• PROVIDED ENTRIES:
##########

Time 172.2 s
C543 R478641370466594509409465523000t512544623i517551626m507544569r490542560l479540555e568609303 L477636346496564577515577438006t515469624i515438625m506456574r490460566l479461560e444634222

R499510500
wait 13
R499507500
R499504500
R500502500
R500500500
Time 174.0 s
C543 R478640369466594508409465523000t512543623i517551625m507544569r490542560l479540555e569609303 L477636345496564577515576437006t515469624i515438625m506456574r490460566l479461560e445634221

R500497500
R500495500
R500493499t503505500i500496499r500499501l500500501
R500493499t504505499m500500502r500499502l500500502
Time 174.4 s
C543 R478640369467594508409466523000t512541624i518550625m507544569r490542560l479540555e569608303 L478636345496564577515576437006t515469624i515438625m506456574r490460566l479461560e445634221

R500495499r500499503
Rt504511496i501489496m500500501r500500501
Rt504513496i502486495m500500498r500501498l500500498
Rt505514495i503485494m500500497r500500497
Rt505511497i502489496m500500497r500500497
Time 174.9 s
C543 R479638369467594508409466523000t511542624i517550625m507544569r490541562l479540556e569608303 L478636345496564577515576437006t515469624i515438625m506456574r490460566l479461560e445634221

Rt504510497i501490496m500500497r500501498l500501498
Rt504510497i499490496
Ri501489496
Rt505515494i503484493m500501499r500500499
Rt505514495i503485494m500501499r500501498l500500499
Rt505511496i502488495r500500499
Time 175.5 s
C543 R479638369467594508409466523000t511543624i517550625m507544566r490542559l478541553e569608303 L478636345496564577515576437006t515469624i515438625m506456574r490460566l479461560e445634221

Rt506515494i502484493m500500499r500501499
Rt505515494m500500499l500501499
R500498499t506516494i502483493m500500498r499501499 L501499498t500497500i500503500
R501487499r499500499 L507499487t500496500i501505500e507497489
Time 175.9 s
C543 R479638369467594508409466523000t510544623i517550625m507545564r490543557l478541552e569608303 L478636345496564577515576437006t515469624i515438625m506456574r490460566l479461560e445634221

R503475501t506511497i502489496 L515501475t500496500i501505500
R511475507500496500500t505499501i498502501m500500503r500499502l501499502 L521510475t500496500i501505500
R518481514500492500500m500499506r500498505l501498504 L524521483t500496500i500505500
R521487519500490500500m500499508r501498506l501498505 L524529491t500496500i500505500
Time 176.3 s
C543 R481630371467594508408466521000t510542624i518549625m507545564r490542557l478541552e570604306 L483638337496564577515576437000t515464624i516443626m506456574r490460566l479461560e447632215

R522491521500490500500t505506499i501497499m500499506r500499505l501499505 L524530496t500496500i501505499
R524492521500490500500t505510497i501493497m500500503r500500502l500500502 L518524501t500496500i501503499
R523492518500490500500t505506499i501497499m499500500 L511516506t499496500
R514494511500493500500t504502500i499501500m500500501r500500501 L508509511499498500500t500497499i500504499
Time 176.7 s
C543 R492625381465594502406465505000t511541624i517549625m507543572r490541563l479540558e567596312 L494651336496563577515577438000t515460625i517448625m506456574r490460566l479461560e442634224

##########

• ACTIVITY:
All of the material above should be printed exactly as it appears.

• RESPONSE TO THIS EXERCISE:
Time 172.2 s
C543 R478641370466594509409465523000t512544623i517551626m507544569r490542560l479540555e568609303 L477636346496564577515577438006t515469624i515438625m506456574r490460566l479461560e444634222

R499510500
wait 13
R499507500
R499504500
R500502500
R500500500
Time 174.0 s
C543 R478640369466594508409465523000t512543623i517551625m507544569r490542560l479540555e569609303 L477636345496564577515576437006t515469624i515438625m506456574r490460566l479461560e445634221

R500497500
R500495500
R500493499t503505500i500496499r500499501l500500501
R500493499t504505499m500500502r500499502l500500502
Time 174.4 s
C543 R478640369467594508409466523000t512541624i518550625m507544569r490542560l479540555e569608303 L478636345496564577515576437006t515469624i515438625m506456574r490460566l479461560e445634221

R500495499r500499503
Rt504511496i501489496m500500501r500500501
Rt504513496i502486495m500500498r500501498l500500498
Rt505514495i503485494m500500497r500500497
Rt505511497i502489496m500500497r500500497
Time 174.9 s
C543 R479638369467594508409466523000t511542624i517550625m507544569r490541562l479540556e569608303 L478636345496564577515576437006t515469624i515438625m506456574r490460566l479461560e445634221

Rt504510497i501490496m500500497r500501498l500501498
Rt504510497i499490496
Ri501489496
Rt505515494i503484493m500501499r500500499
Rt505514495i503485494m500501499r500501498l500500499
Rt505511496i502488495r500500499
Time 175.5 s
C543 R479638369467594508409466523000t511543624i517550625m507544566r490542559l478541553e569608303 L478636345496564577515576437006t515469624i515438625m506456574r490460566l479461560e445634221

Rt506515494i502484493m500500499r500501499
Rt505515494m500500499l500501499
R500498499t506516494i502483493m500500498r499501499 L501499498t500497500i500503500
R501487499r499500499 L507499487t500496500i501505500e507497489
Time 175.9 s
C543 R479638369467594508409466523000t510544623i517550625m507545564r490543557l478541552e569608303 L478636345496564577515576437006t515469624i515438625m506456574r490460566l479461560e445634221

R503475501t506511497i502489496 L515501475t500496500i501505500
R511475507500496500500t505499501i498502501m500500503r500499502l501499502 L521510475t500496500i501505500
R518481514500492500500m500499506r500498505l501498504 L524521483t500496500i500505500
R521487519500490500500m500499508r501498506l501498505 L524529491t500496500i500505500
Time 176.3 s
C543 R481630371467594508408466521000t510542624i518549625m507545564r490542557l478541552e570604306 L483638337496564577515576437000t515464624i516443626m506456574r490460566l479461560e447632215

R522491521500490500500t505506499i501497499m500499506r500499505l501499505 L524530496t500496500i501505499
R524492521500490500500t505510497i501493497m500500503r500500502l500500502 L518524501t500496500i501503499
R523492518500490500500t505506499i501497499m499500500 L511516506t499496500
R514494511500493500500t504502500i499501500m500500501r500500501 L508509511499498500500t500497499i500504499
Time 176.7 s
C543 R492625381465594502406465505000t511541624i517549625m507543572r490541563l479540558e567596312 L494651336496563577515577438000t515460625i517448625m506456574r490460566l479461560e442634224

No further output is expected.